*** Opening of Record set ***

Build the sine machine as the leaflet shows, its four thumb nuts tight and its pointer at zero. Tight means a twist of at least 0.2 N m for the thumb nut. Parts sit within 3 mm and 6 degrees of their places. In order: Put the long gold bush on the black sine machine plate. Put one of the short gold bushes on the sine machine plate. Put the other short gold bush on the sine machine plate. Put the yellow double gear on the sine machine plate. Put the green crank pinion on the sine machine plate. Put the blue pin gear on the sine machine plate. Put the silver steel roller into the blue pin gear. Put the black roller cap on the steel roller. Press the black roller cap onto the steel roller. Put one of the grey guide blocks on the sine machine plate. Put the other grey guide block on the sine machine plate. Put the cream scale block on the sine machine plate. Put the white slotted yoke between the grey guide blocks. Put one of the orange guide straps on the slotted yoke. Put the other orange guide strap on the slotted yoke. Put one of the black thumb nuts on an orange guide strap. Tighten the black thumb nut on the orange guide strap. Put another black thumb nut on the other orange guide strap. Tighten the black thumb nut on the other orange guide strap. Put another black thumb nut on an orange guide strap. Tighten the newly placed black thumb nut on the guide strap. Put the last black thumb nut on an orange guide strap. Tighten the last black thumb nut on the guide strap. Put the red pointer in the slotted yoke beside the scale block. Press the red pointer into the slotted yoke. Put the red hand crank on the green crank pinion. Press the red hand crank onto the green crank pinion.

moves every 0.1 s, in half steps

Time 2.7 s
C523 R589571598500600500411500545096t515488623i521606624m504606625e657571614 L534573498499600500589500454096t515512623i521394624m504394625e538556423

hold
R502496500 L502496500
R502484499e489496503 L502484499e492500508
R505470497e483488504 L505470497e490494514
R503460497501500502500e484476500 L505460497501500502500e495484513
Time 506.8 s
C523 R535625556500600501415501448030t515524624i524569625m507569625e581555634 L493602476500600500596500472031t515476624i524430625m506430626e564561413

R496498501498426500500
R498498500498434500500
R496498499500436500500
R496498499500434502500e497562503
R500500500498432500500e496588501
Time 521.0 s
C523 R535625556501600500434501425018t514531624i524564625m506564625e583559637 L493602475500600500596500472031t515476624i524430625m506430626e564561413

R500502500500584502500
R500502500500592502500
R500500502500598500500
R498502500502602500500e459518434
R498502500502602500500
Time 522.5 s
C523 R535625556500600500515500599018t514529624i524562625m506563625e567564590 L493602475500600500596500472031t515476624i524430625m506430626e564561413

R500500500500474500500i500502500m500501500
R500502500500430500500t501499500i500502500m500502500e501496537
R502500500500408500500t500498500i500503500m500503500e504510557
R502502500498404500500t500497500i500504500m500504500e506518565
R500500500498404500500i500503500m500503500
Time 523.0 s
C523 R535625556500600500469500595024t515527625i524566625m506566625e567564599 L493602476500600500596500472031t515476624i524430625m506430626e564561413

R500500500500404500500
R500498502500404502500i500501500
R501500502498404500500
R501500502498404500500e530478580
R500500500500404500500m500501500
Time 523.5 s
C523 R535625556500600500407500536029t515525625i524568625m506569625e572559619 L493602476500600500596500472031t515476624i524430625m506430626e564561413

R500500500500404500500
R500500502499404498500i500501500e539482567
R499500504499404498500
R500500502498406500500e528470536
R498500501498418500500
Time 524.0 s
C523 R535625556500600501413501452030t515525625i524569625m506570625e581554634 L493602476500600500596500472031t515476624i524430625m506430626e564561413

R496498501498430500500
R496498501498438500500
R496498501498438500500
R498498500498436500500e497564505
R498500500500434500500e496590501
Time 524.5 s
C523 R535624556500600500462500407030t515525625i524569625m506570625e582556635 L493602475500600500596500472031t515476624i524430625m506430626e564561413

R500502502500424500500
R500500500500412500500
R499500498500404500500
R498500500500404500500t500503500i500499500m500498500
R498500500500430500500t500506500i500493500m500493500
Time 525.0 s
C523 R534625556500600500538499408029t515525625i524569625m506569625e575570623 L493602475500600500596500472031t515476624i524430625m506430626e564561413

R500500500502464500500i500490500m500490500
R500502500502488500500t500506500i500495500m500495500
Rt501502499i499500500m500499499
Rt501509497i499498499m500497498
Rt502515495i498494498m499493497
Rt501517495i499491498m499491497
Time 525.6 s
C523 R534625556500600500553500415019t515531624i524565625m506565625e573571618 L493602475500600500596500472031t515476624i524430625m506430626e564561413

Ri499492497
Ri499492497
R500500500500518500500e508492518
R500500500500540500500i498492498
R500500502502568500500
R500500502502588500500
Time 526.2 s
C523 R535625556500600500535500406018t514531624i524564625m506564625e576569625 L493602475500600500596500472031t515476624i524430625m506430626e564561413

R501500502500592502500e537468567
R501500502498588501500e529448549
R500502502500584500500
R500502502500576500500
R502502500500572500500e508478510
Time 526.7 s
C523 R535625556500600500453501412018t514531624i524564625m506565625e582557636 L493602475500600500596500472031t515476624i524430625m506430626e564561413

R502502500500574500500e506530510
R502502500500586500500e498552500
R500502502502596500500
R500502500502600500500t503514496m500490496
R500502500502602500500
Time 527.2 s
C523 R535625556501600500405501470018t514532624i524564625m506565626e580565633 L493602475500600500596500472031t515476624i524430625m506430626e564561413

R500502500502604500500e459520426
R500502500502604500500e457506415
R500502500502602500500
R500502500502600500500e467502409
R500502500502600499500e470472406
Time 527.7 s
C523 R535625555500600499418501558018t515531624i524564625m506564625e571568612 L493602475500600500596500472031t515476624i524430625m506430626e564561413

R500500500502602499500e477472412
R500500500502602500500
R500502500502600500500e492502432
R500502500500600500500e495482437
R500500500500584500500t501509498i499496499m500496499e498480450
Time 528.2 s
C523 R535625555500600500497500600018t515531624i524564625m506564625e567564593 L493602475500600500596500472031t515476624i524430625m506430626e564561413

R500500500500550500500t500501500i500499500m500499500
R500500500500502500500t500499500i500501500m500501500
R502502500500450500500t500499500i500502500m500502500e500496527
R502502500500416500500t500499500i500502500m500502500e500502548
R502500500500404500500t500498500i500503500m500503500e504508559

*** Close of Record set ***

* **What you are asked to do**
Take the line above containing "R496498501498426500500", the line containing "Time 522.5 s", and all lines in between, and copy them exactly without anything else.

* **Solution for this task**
R496498501498426500500
R498498500498434500500
R496498499500436500500
R496498499500434502500e497562503
R500500500498432500500e496588501
Time 521.0 s
C523 R535625556501600500434501425018t514531624i524564625m506564625e583559637 L493602475500600500596500472031t515476624i524430625m506430626e564561413

R500502500500584502500
R500502500500592502500
R500500502500598500500
R498502500502602500500e459518434
R498502500502602500500
Time 522.5 s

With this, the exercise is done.